Ohio-based biotech researcher Athersys developed the experimental therapy and organized the trial. If this phase II trial proves effective, Athersys will start a phase III trial with about 600 patients.

“They wouldn’t have picked us if we didn’t have the expertise,” Auchus said of the Comprehensive Stroke Center, which admitted more than 500 stroke patients last year.

Auchus said not all stroke patients will qualify for the trial. Among other factors, candidates must have no cancer history, have their spleen and they must be enrolled within 30 hours of the onset of symptoms. All patients, regardless if they participate in the study, get the stroke center’s standard of care.
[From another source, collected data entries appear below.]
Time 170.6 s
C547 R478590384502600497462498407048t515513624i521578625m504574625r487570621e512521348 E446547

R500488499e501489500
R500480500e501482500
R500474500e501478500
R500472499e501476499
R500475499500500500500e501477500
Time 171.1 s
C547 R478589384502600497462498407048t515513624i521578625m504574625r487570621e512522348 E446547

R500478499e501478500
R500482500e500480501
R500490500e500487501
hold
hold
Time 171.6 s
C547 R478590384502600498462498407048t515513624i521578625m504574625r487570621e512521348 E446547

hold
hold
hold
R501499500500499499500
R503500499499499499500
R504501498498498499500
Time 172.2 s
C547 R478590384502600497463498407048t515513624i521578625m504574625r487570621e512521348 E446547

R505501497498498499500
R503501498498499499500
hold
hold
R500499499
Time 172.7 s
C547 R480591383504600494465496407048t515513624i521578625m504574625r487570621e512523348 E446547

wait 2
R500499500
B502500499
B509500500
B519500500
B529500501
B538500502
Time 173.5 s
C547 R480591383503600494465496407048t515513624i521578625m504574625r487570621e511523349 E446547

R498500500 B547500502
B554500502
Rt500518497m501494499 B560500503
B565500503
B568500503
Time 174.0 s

Mississippi’s first participant in the study arrived at Forrest General within two hours of symptom onset, received the clot-buster drug and was transported via AirCare to the Medical Center’s Emergency Department, arriving five hours after onset. For those reasons the Clarke County patient made a good candidate, Auchus said.

“We considered putting in a catheter but imaging showed us the clot was too far away,” he said. “Although the clot was out of reach, the brain’s reaction to loss of blood flow was still within the realm of treatment.”

The patient, with family support, decided to enroll in the clinical trial. Following standard and trial treatments the patient left the neuro ICU on day three with some minor weakness as the only residual deficit.

“The family was glad to have a center where the patient had options,” Auchus said. “And the patient is home and continues to improve.”